Should I refinance to conventional?

Now that I’m 66, I have a few more years of “retirement income” documented:

  • Social Security: $3,600/month (increased with COLA)
  • Investment income: $3,200/month (dividends/interest—more consistent)
  • RMDs starting at 73: Will add $6,000+/month in 7 years

But even with $6,800/month documented income, my DTI is:

  • Monthly income: $6,800
  • Monthly housing payment: $7,985
  • DTI: 117% (still doesn’t qualify conventionally)

I won’t qualify for conventional refinance until age 73 when RMDs start—adding $6,000+/month to my documented income.

At that point:

  • Monthly income: $12,800+ (Social Security + investment + RMDs)
  • Monthly payment: $7,985
  • DTI: 62% (still high, but possibly qualified with assets as compensating factors)

My plan: Hold asset-based mortgage until age 73-75, then evaluate conventional refinance once RMDs create substantial documented income. By then, rates may be lower anyway.

Alternatively: If rates drop significantly (to 5.50-6.00%), I might refinance to another asset-based mortgage at lower rate.

Who Should Consider Asset-Based Mortgages?

Ideal Candidates

Retirees with $1M+ in liquid assets but limited monthly income
Early retirees (under 59.5) who can’t access retirement accounts
High-net-worth individuals living off investments
Trust fund beneficiaries with assets but no employment
Recent retirees who sold businesses and have proceeds invested
Anyone who can’t qualify conventionally despite strong financial position

When to Choose Asset-Based Financing

✅ You have substantial liquid assets ($1M+)
✅ Your assets far exceed the loan amount (ideally 3-4x coverage)
✅ You have 20-30% down payment ready
✅ Your credit score is 700+
✅ You’re comfortable with 0.25-0.75% rate premium vs. conventional
✅ You want to keep assets invested rather than liquidate for cash purchase

When NOT to Use Asset-Based Mortgages

❌ You can qualify conventionally (conventional rates are better)
❌ Your assets are under $500,000 (won’t meet minimums)
❌ Your assets are mostly in illiquid form (real estate, business equity, restricted stock)
❌ You’re uncomfortable with mortgage payment exceeding conventional income
❌ Your credit score is under 680

The Bottom Line

I paid $258,750 down and borrowed $920,000 at 7.25% using asset-based mortgage—despite having no W-2 income and only $6,800/month in conventional qualifying income.

My alternative options:

  • Wait 9 years for RMDs: Cost $825,600 in rent + lost appreciation
  • Annuitize $1M for income: Lock up assets permanently
  • Pay all cash: Tie up $1.15M in illiquid home

Asset-based mortgage was clearly the best choice.

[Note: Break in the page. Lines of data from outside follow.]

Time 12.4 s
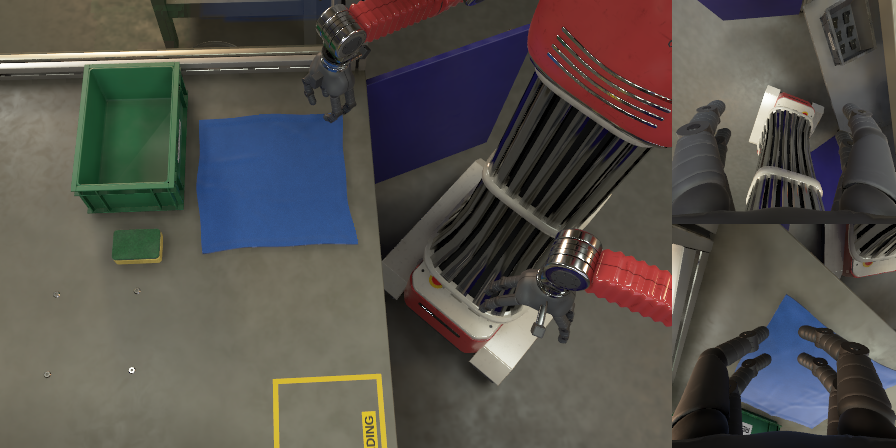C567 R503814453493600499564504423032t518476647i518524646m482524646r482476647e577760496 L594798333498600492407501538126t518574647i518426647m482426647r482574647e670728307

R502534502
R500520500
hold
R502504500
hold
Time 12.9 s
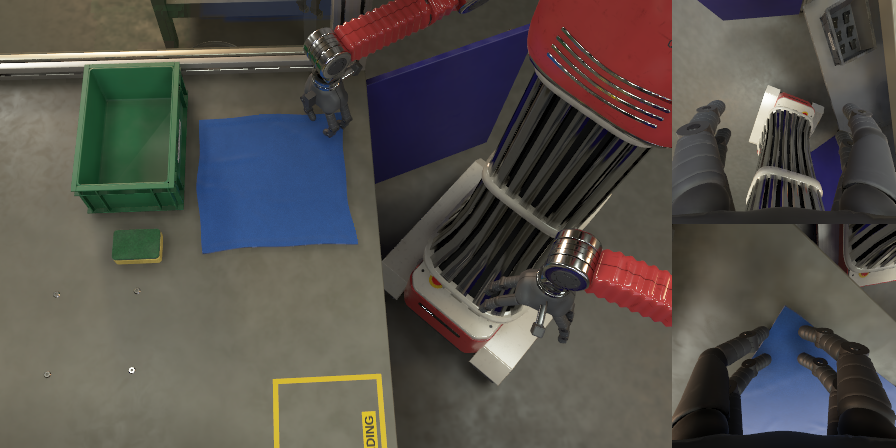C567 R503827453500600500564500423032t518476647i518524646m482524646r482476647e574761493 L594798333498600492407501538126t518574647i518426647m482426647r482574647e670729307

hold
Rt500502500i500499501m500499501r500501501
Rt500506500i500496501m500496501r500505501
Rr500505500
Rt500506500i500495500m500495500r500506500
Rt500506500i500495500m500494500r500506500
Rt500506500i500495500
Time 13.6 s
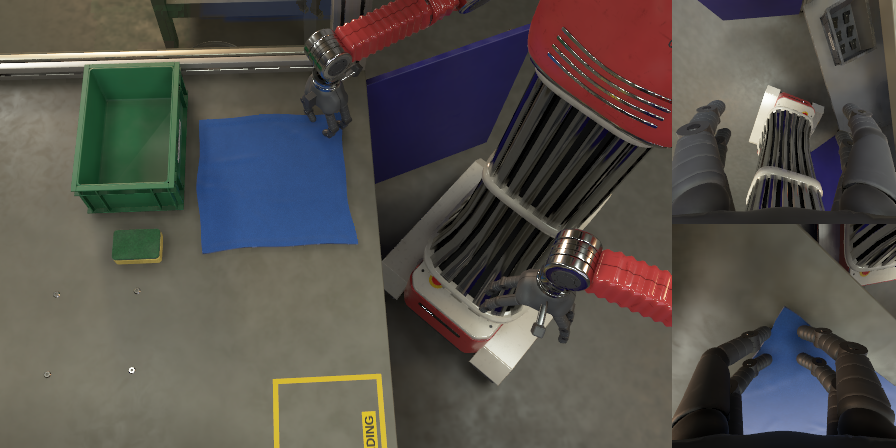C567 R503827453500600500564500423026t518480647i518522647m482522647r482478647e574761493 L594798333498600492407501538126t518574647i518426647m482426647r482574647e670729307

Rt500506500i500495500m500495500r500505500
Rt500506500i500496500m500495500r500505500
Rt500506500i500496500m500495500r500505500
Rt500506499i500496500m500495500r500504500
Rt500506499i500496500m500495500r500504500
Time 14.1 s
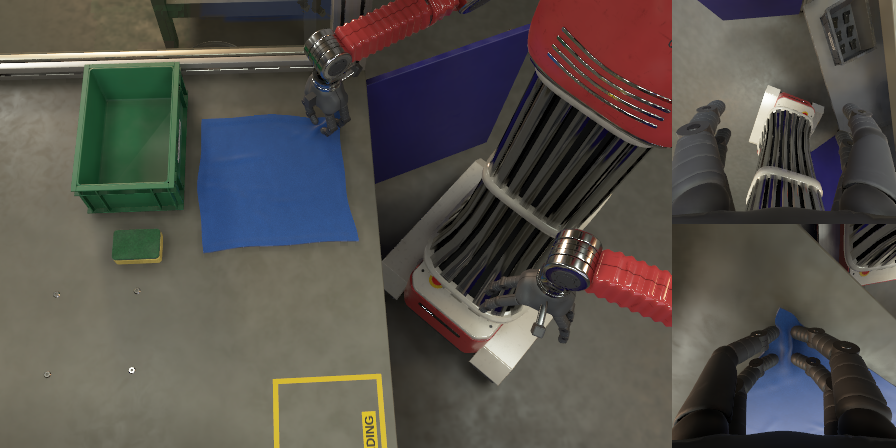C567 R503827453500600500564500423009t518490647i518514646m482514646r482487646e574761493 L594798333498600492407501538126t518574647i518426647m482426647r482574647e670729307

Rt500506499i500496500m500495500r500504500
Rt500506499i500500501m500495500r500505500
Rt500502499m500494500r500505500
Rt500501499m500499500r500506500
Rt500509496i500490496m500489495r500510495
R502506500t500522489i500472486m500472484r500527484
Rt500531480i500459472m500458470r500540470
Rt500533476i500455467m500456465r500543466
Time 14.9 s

My advice for retirees and high-net-worth borrowers:

Use Asset-Based Mortgages If:

✅ You have 3-4x loan amount in liquid assets
✅ You can’t qualify conventionally due to low documented income
✅ You want to keep investments liquid and earning returns
✅ You’re comfortable with slight rate premium (0.25-0.75%)

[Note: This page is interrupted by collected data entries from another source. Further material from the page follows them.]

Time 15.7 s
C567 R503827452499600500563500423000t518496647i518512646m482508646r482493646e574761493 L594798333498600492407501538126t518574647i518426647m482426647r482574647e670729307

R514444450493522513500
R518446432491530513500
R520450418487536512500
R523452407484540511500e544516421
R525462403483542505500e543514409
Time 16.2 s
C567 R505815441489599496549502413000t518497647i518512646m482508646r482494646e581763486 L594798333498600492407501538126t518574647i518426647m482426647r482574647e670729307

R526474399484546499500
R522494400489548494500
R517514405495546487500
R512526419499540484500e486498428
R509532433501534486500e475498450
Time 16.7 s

Try Conventional First If:

✅ Your documented income is close to qualifying (DTI under 50%)
✅ You can create additional income streams (RMDs, annuities, etc.)
✅ Waiting 1-2 years would create qualifying income
✅ You have pension or guaranteed income streams

Connect with portfolio lenders who specialize in asset-based mortgages and high-net-worth borrowers.

Check your credit score to ensure you meet 700+ minimum for asset-based programs.

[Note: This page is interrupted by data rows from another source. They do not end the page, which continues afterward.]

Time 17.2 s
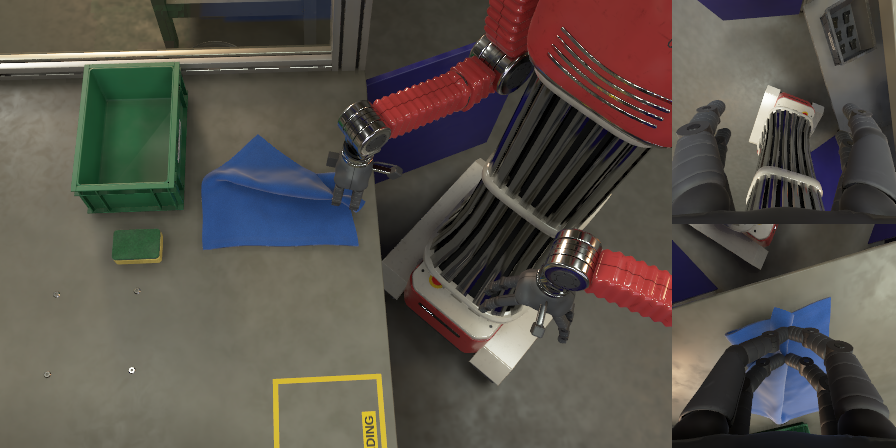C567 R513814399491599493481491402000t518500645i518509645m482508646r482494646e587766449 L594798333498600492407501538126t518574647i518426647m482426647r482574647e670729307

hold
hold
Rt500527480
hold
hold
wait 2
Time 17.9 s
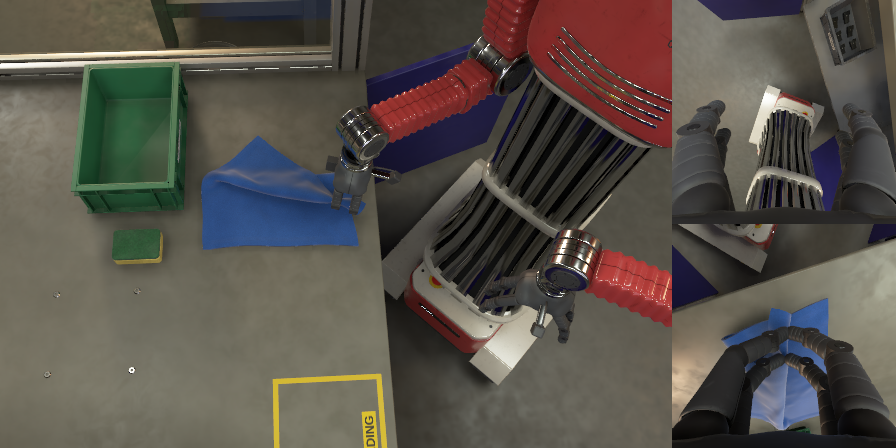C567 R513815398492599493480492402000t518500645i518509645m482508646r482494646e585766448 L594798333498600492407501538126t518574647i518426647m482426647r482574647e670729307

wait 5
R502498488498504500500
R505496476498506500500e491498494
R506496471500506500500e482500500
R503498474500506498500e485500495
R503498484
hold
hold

For retirees with substantial assets but limited “income,” asset-based mortgages unlock homeownership without liquidating investment portfolios or waiting years for income documentation.

I’m 18 months into my Naples home, my portfolio has grown to $3.48M, and I’m paying just 0.25% rate premium for the privilege of keeping my wealth liquid and invested.

That’s a trade-off I’d make again in a heartbeat.